むかし思ふ 草の庵の 夜の雨に 涙な添へそ
山ほととぎす
                藤原俊成 

(むかしおもう くさのいおりの よるのあめに なみだ
 なそえそ やまほととぎす)

意味・・かって公卿(くぎょう)として宮中に出仕していた
    頃の昔の事を思いながら、今はこの侘び住まいの
    中で、しみじみと涙を催させる夜の雨に、さらに
    悲しい涙を添えてくれるな、山ほととぎすよ。

    この歌は、白楽天の次の詩を踏まえて詠んだ歌
    です。
    「蘭省(らんせい)花の時の錦帳(きんちょう)の
    下(もと) 廬山(ろざん)の雨の夜の草庵の中」

    (かって朝廷に仕えていた頃は、花の季節には、
    綾織の帳の下で、栄誉の毎日を過ごしていたが、
    今は廬山にあって、雨の夜、草庵の中で侘びし
    く暮らしている)

    また、「山ほととぎす」は蜀の望帝の魂が化し
    てほとどぎすになったという中国の伝説にもと
    づいています。
    その説話は、
    「蜀の最後の王、望帝は位を人に譲り、逃亡し
    た。後に王位に復しようとしたが、失敗して死
    に、ほとどぎすに転生して、春が来るたびに昼
    も夜も悲しい声で鳴(泣)いた」というものです。

 注・・昔思ふ=公卿として宮中に出仕していた頃の昔。
     正三位・皇太后宮大夫として出仕、63歳の時
     出家した。
    草の庵=侘びしい住まい。
    蘭省(らんせい)=宮殿のこと。

作者・・藤原俊成=ふじわらのとしなり。1113~1204。
    正三位・皇太后宮大夫。「千載和歌集」の撰者。
 
出典・・新古今和歌集・201。
 
感想・・この歌を読んで昔の会社の出来事を思い出しま
    した。
    若い頃の事、上司の掛長がいました。好きなタ
    イプの上司ではありませんでした。それでもハ
    イハイと素直に言う事を聞いていました。無理
    な事を言われても仕方なしにやるという態度で
    す。でも掛長の立場にすれば、良く言う事を聞
    く部下の一人でした。
 
    その後私は職場を変わり、協力会社を使う立場
    になりました。元の上司の掛長も出向して課長
    として協力会社に来ました。
    その課長が私に頼み事をしにやって来ました。
    今は課長、昔は上司の掛長。その立場で私に頼
    み事をしました。
    元の上司の立場のつもりで頼みをするので、私
    はその頼みを断りました。

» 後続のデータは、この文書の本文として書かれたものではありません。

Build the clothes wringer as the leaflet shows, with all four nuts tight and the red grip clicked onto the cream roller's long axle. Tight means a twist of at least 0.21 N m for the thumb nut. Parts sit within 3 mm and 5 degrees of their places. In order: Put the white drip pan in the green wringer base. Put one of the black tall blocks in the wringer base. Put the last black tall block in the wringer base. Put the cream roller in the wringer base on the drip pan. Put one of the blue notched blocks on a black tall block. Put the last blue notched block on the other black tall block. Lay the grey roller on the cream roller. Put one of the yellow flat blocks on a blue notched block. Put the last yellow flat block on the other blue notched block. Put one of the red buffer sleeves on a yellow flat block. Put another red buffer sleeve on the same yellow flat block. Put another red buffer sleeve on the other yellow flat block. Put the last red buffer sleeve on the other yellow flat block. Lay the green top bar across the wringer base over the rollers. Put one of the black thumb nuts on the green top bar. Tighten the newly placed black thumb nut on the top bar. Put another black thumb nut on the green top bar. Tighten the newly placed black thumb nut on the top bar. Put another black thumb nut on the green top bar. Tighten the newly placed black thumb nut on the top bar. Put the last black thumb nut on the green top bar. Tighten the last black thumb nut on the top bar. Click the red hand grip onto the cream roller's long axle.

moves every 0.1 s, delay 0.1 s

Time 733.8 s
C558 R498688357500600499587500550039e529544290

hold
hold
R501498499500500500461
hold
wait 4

昔の嫌なイメージも
    ありました。
    下手に出ていれば頼み事を聞いたのですが。
    
    その時の昔の上司の掛長の気持ちはどう思った
    事でしょうか。
    上記の歌「むかし思ふ草の庵の夜の雨に涙な添
    へそ山ほととぎす」の気持ちだと思いました。
    
    その後、私は、力関係はいつ変わるか分からな
    いと思いました。それからは協力会社の人達も
    同じ社員という気持ちになって無理難題を押し
    付けないようにしました。
    相手の身分での対応ではなく、誰にでも誠意の
    ある対応でなければいけないと思いました。